We go back to work, and I take my place at the espresso counter. I serve another four lattes—two souls for Amon, one for Furfur, and another for Baal. It would have been five, but the fifth customer is wearing the sigil of Adramelech around her neck on an iron chain. I give her a nod, make the proper sign, and she responds in kind. Her latte is strictly milk, espresso, and unadorned foam. Professional courtesy, you know.
I’m nearing the end of my shift, and I want a few more souls under my belt. A guy comes in, business type, suit, expensive haircut, designer shoes. He orders a pumpkin spice latte, and I take the gloves off. Mr. Pumpkin Spice is going straight to Marbas. He’s a real motherfucker, even for a demon. He doesn’t just claim souls, he gives the damned a terrible disease to speed up the process.
Bradley takes a second to slide the cup my way, and I start getting impatient. Finally, I get the cup, steam the milk, add the espresso and blood, then heap a generous portion of foam on top. “Hope you like it real fucking spicy,” I whisper and start to draw the symbol of Marbas.
Before I’m halfway finished with the symbol, the coffee explodes in my face.
The pain is instant and searing, and my own screams rise above the alarmed shouts of everyone in the store. I grab a wet bar towel and press it to my face. I hear someone scream “Call 911!”
Through the blinding agony, I pray to Baal, promising more souls if he shows me the motherfucker who did this to me.

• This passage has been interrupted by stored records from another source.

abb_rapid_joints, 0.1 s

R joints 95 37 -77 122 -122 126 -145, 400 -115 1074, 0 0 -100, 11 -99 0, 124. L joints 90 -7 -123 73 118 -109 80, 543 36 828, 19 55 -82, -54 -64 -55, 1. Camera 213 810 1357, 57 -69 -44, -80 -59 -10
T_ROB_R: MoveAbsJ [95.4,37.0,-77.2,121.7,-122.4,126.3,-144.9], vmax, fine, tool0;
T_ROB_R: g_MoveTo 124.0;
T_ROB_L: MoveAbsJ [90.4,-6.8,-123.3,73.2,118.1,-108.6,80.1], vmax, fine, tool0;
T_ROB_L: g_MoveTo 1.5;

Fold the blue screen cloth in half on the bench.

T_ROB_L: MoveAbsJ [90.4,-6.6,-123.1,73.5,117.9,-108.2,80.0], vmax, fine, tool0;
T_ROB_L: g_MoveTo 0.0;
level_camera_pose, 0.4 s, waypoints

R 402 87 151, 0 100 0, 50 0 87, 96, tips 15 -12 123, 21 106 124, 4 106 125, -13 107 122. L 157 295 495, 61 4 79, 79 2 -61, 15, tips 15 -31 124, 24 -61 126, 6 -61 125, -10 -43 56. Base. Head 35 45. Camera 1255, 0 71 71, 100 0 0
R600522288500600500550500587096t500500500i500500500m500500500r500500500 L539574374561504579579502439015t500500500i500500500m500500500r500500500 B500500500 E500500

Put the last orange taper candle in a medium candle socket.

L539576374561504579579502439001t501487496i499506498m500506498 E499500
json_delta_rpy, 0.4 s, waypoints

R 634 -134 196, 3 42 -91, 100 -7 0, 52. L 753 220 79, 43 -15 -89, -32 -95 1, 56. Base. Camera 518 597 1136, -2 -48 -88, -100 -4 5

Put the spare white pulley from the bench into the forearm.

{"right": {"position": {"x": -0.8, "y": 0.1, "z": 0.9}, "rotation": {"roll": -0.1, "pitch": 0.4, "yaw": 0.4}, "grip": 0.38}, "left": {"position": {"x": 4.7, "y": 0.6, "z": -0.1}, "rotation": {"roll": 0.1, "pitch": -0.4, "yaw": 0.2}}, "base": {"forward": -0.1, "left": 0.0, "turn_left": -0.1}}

I sit in the ambulance, burn ointment all over my face. The paramedic says I have only first-degree burns and I shouldn’t scar. It hurts, but not as bad as it could. Baal is providing me a little infernal analgesic. My manager, a pudgy, balding guy named Scott Monroe approaches, a forlorn look on his face.
“I uh, hope you’re gonna be okay,” Maynard says. “But I need you to fill out an accident report.”
Before I can tell Scott to get royally fucked, something occurs to me. “Bring me the cup. The one that burned me.”
“I don’t know—”
I clench the talisman of Baal beneath my shirt. “Bring it!” The talisman adds demonic power to my voice, and Scott scurries away. He returns with Mr. Pumpkin Spice’s aborted drink.
I turn the cup over, and there, drawn in silver sharpie, is a symbol that sends quakes of revulsion through my body. The swooping angelic symbol is one I recognize—Raguel, Angel of Justice.
Could Mr. Pumpkin Spice have drawn it? No, he never touched the cup . . .
I see Bradley leaning against the doorway of Coffin Coffee. He’s toying with a golden medallion on a silver chain. He smiles at me, wide, and his teeth are as perfect as the rest of him. Perfect, unflawed, angelic.